When they were first married and Albert went away on trips for work, Jutta would wake in the predawn hours and remember those first nights after Werner left for Schulpforta and feel all over again the searing pain of his absence.

For something so old, the zipper on the duffel opens smoothly. Inside is a thick envelope and a package covered in newspaper. When she unwraps the newspaper, she finds a model house, tall and narrow, no bigger than her fist.

The envelope contains the notebook she sent him forty years before. His book of questions. That crimped, tiny cursive, each letter sloping slightly farther uphill. Drawings, schematics, pages of lists.

Something that looks like a blender powered by bicycle pedals.

A motor for a model airplane.

Why do some fish have whiskers?

Is it true that all cats are gray when the candles are out?

When lightning strikes the sea, why don’t all the fish die?

After three pages, she has to close the notebook. Memories cartwheel out of her head and tumble across the floor. Werner’s cot in the attic, the wall above it papered over with her drawings of imaginary cities. The first-aid box and the radio and the wire threaded out the window and through the eave. Downstairs, the trains run through Albert’s three-level layout, and in the next room her son wages battles in his sleep, lips murmuring, eyelids flexing, and Jutta wills the numbers to climb back up and find their places on her students’ exams.

She reopens the notebook.

Why does a knot hold?

If five cats catch five rats in five minutes, how many cats will it require to catch 100 rats in 100 minutes?

Why does a flag flutter in the wind rather than stand straight out?

Tucked between the last two pages, she finds an old sealed envelope. He has written For Frederick across the front.
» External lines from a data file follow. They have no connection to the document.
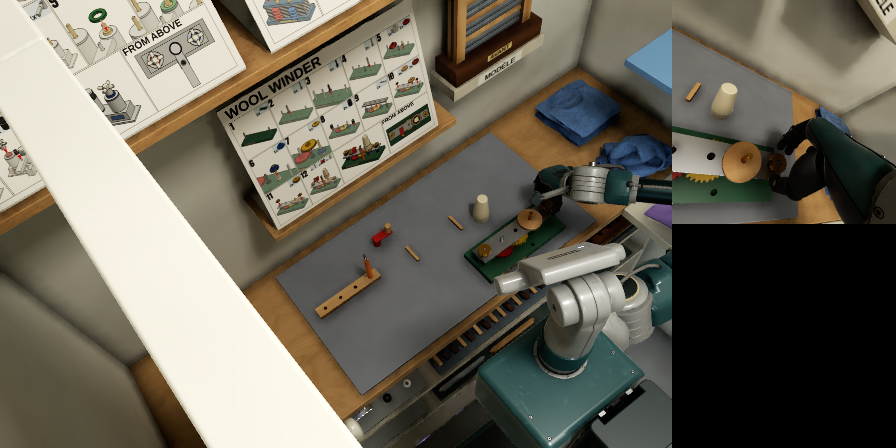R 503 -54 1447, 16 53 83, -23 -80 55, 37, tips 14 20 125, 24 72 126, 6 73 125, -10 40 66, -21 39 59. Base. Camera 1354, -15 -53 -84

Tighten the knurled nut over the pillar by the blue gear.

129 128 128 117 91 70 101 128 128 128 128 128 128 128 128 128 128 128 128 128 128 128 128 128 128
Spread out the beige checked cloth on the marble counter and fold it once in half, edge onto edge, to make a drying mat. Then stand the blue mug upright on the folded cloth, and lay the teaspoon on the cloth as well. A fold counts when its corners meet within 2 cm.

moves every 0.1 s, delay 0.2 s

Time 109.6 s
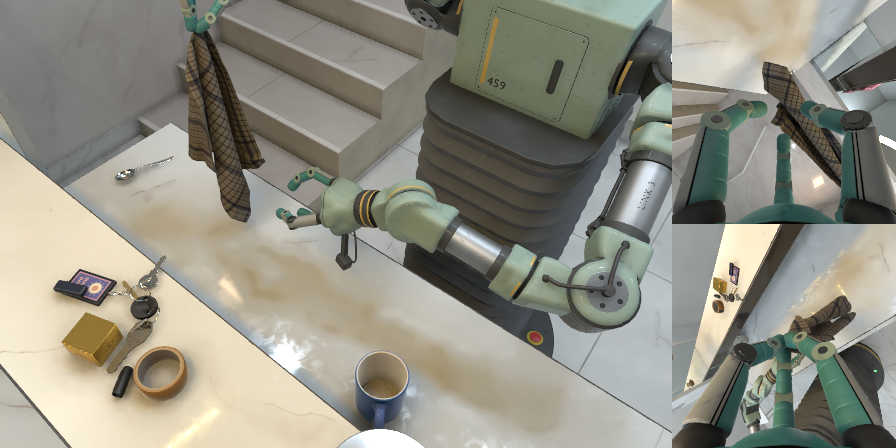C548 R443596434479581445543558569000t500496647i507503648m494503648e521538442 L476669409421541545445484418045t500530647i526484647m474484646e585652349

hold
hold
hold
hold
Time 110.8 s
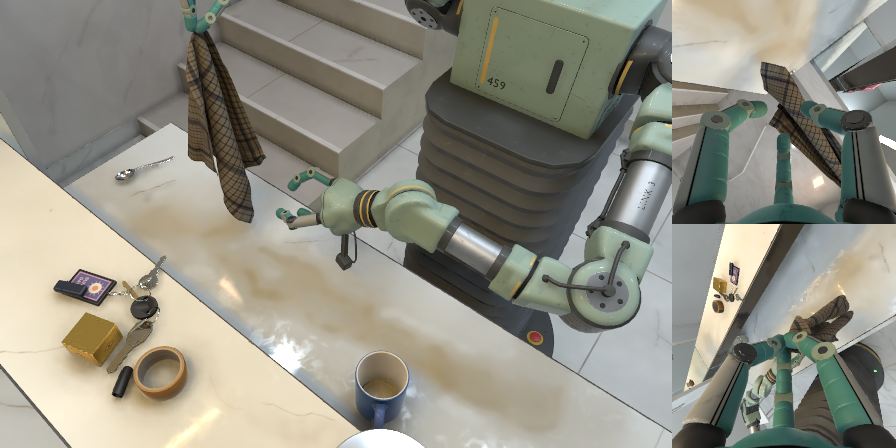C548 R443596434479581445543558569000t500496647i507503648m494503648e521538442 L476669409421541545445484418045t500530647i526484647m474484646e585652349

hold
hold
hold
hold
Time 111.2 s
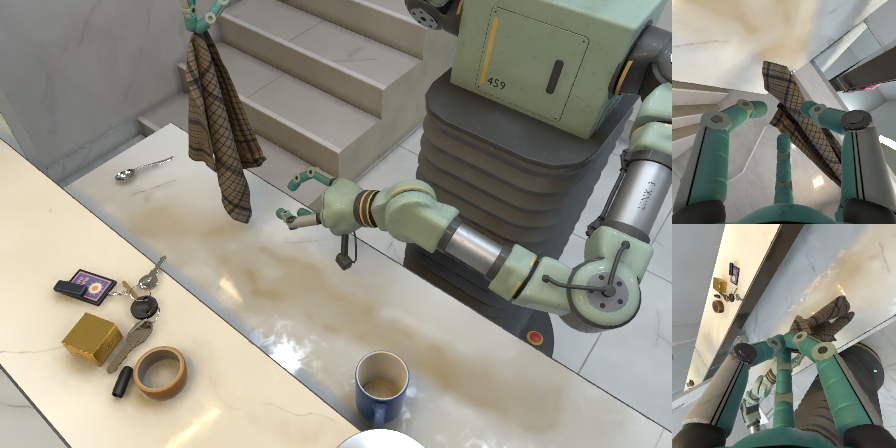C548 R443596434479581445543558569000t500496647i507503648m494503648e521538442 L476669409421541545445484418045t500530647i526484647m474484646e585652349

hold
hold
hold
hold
Frederick: the bunkmate Werner used to write about, the boy who loved birds.

He sees what other people don’t.

What the war did to dreamers.

When Albert finally comes up, she keeps her head down and pretends to be grading exams. He peels himself out of his clothes and groans lightly as he gets into bed, and switches off his lamp, and says good night, and still she sits.

Saint-Malo

Jutta’s grades are in, and Max is off school, and besides, he’d just go to the pool every day, pester his father with riddles, fold three hundred of those airplanes the giant taught him, and wouldn’t it be good for him to visit another country, learn some French, see the ocean? She poses these questions to Albert, but both of them know that she is the one who must grant permission. To go herself, to take their son.

On the twenty-sixth of June, an hour before dawn, Albert makes six ham sandwiches and wraps them in foil. Then he drives Jutta and Max to the station in the Prinz 4 and kisses her on the lips, and she boards the train with Werner’s notebook and the model house in her purse.
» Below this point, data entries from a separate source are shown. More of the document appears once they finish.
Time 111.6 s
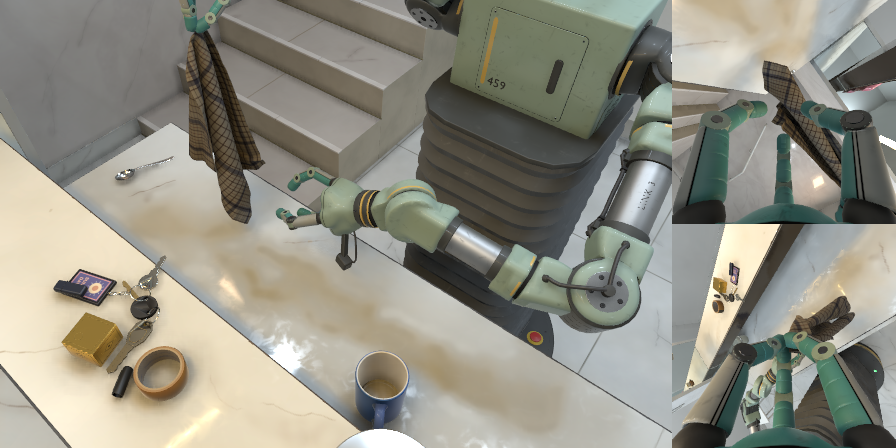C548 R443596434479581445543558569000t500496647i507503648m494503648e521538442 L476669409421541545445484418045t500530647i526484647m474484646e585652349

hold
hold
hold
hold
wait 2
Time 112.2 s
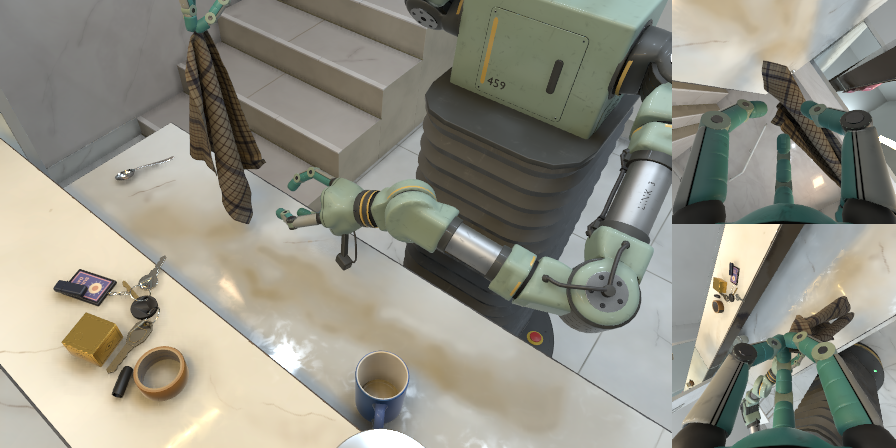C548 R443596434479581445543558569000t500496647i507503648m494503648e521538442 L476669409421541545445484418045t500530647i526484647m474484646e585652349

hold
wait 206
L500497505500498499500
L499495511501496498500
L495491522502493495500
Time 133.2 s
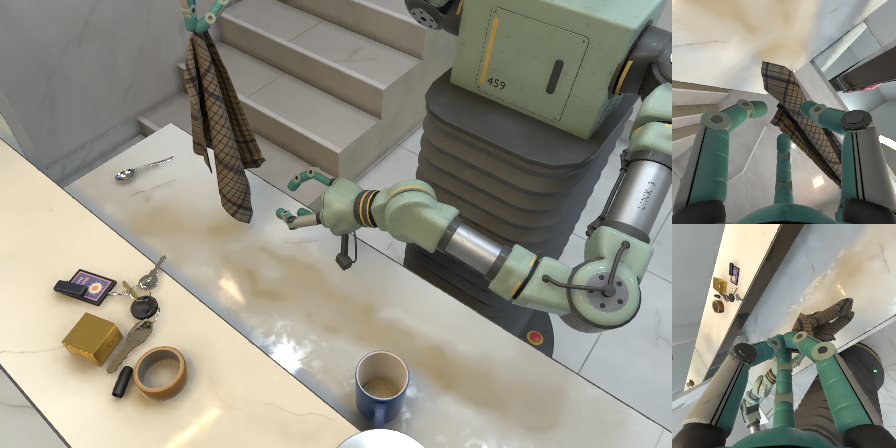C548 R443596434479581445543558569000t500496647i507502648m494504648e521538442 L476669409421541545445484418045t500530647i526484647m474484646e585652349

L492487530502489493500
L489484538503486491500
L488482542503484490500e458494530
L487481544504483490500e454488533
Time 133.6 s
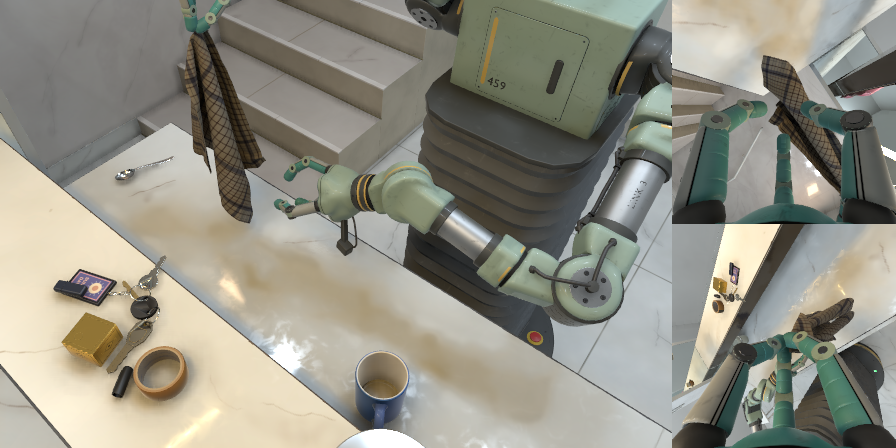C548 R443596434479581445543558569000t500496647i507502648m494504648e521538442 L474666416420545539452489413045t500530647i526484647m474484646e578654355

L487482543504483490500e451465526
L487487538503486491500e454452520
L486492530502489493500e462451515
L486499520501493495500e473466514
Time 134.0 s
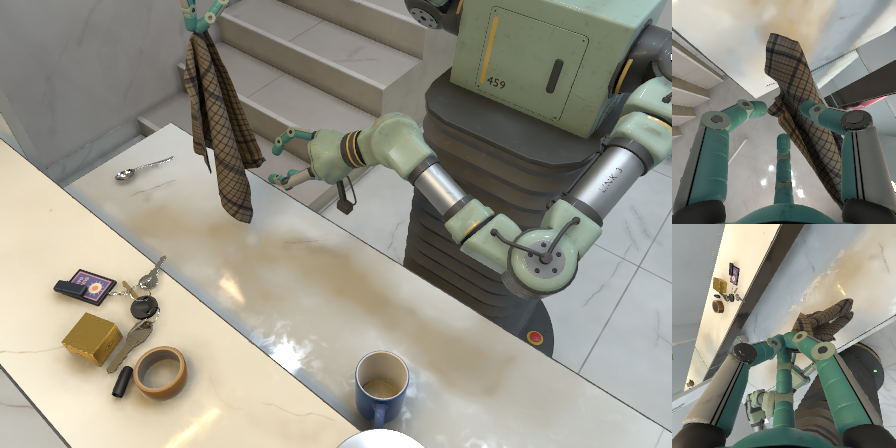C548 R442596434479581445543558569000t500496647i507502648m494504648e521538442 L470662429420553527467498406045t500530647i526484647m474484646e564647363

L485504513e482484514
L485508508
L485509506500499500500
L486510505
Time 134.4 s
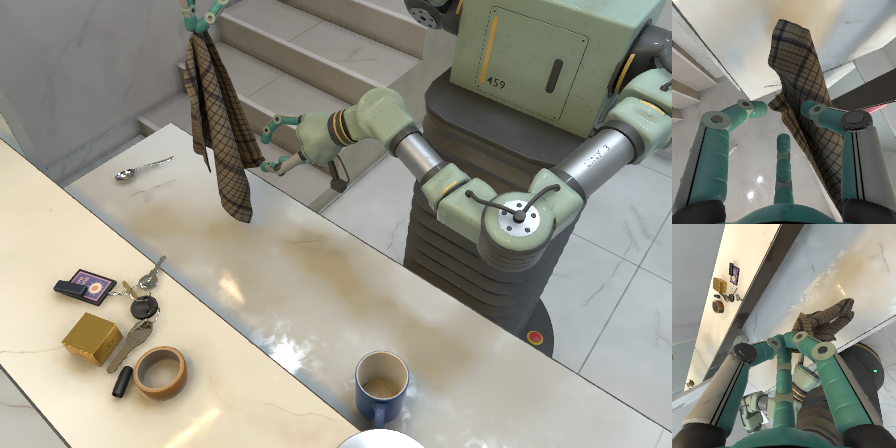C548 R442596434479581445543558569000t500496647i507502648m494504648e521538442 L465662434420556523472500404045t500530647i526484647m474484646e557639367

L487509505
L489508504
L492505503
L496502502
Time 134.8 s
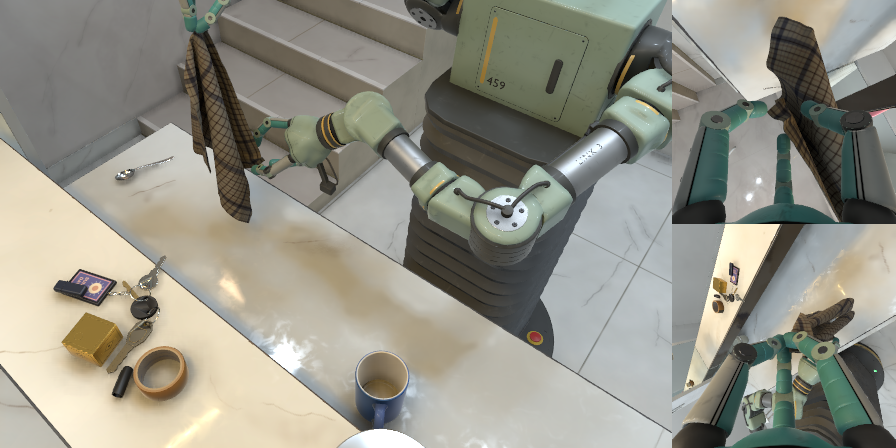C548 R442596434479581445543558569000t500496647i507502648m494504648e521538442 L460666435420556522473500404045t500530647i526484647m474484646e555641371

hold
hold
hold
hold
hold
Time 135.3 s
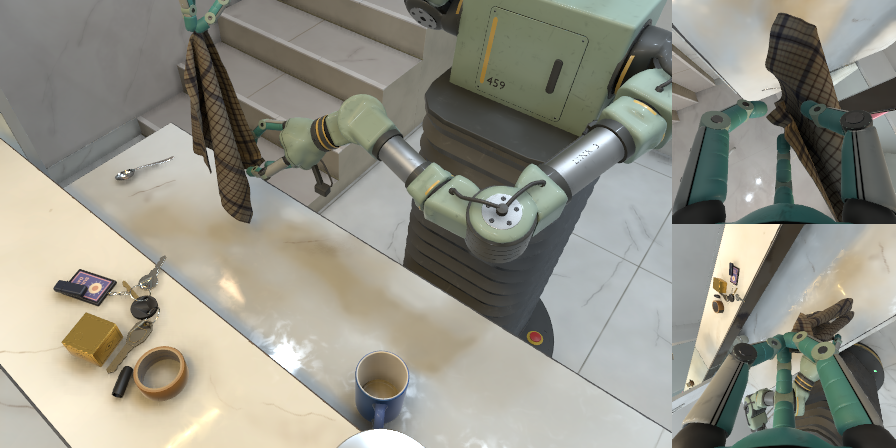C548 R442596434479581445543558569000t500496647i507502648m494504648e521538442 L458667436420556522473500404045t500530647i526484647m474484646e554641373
The journey takes all day. By Rennes, the sun has dropped low over the horizon, and the smell of warm manure comes through the open windows, and lines of pollarded trees whisk past. Gulls and crows in equal numbers follow a tractor through its wake of dust. Max eats a second ham sandwich and rereads a comic book, and sheets of yellow flowers glow in the fields, and Jutta wonders if any of them grow over the bones of her brother.

Before dark, a well-dressed man with a prosthetic leg boards the train. He sits beside her and lights a cigarette. Jutta clutches her bag between her knees; she is certain that he was wounded in the war, that he will try to start a conversation, that her deficient French will betray her. Or that Max will say something. Or that the man can already tell. Maybe she smells German.

He’ll say, You did this to me.

Please. Not in front of my son.

But the train jolts into motion, and the man finishes his cigarette and gives her a preoccupied smile and promptly falls asleep.

She turns the little house over in her fingers. They come into Saint-Malo around midnight, and the cabdriver leaves them at a hotel on the Place Chateaubriand. The clerk accepts the money Albert exchanged for her, and Max leans against her hip, half-asleep, and she is so afraid to try her French that she goes to bed hungry.